Since the 1960s, doctors in the United States and around the world have routinely performed surgery on intersex infants and children – born with chromosomes, gonads, or genitalia that do not correspond to traditional notions of “male” or “female” – to assign them a sex or “normalize” their bodies. These surgeries on children with intersex traits (sometimes called Differences of Sex Development or DSD) are medically unnecessary, irreversible, often traumatizing, and carry a risk of lifelong harm.

“Endocrinologists and gynecologists are critical to intersex health care, and their support for an end to unnecessary and high-risk surgery on children too young to consent is a major step,” said Kimberly Zieselman, executive director of interACT. “These children and their families need psycho-social and peer support, and lifelong expert health care – not early unnecessary surgeries that irrevocably impact their sexual and reproductive function.”

The position statement reads:

We believe in respecting the autonomy of the individual patient as well as providing ample support and guidance for the patient and family. All parents and affected patients should be actively encouraged to seek psychological counseling and peer support given the stress, confusion, and isolation that many experience. We believe that surgery alone does not address all the implications associated with DSD conditions. Some DSD conditions require early surgical intervention to optimize health and fertility. Ideally, if surgical interventions could be safely delayed, patients would have time to express their gender identity and to be actively involved in the decision making process. True informed consent or assent includes an accurate discussion of the options, benefits, known short and long term complications, expected pain and recovery, as well as need for reoperation. Finally, we believe that if there is a possibility for fertility, that this should be preserved and optimized.


Despite decades of controversy, doctors in the US and around the world continue to operate on intersex children’s gonads, internal sex organs, and genitals when the children are too young to participate in the decision. The results are often catastrophic and the supposed benefits largely unproven. While certain surgical interventions on intersex children are undisputedly medically necessary, some surgeons perform risky and medically unnecessary cosmetic surgery on intersex children, often before they are even able to talk.

Medical protocols have evolved over the past two decades. The use of multi-disciplinary teams, including endocrinologists, gynecologists, urologists, and psychologists to work on intersex (or DSD) cases is increasingly common. However, the field remains fraught with uneven, inadequate, and piecemeal standards of care. The position statement from the North American Society for Pediatric and Adolescent Gynecology and the support from the Pediatric Endocrine Society is an important standard-setting step, Human Rights Watch and interACT said.

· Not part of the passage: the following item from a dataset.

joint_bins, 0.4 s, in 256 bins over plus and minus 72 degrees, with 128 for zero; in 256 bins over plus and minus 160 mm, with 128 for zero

Medically unnecessary surgery on intersex children has been condemned by the World Health Organization, the American Medical Association board of trustees, three former US surgeons-general (including one who was a pediatric endocrinologist), Physicians for Human Rights, the AIS-DSD Support Group (the largest US community support group for people and families affected by intersex conditions), Amnesty International, United Nations experts on children’s, disability, women’s, and health rights, Lambda Legal, the ACLU LGBT Rights Project, Human Rights Watch, and intersex-led organizations around the world.

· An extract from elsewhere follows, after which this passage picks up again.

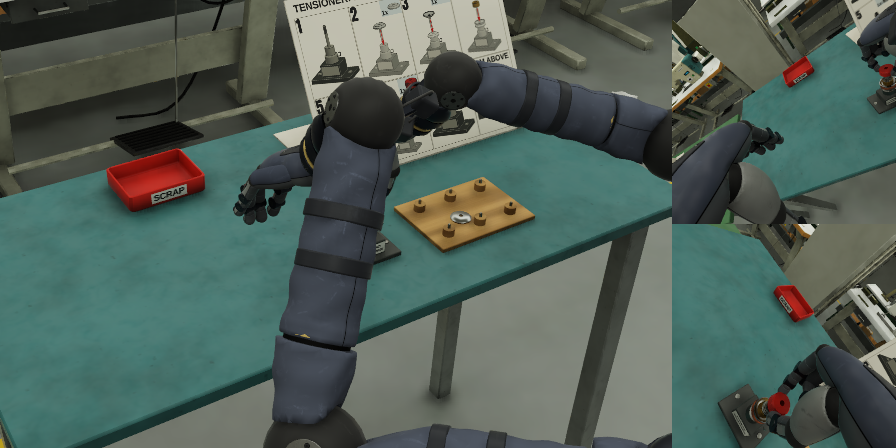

“Clear support for shared decision-making about surgery between doctors and intersex people themselves, as these two top pediatric medical associations have now endorsed, is the path forward for modern medicine,” said Kyle Knight, researcher at Human Rights Watch. “Deferring medically unnecessary surgery, as recommended by every human rights organization to have considered this issue, should be the norm rather than the exception for intersex children.”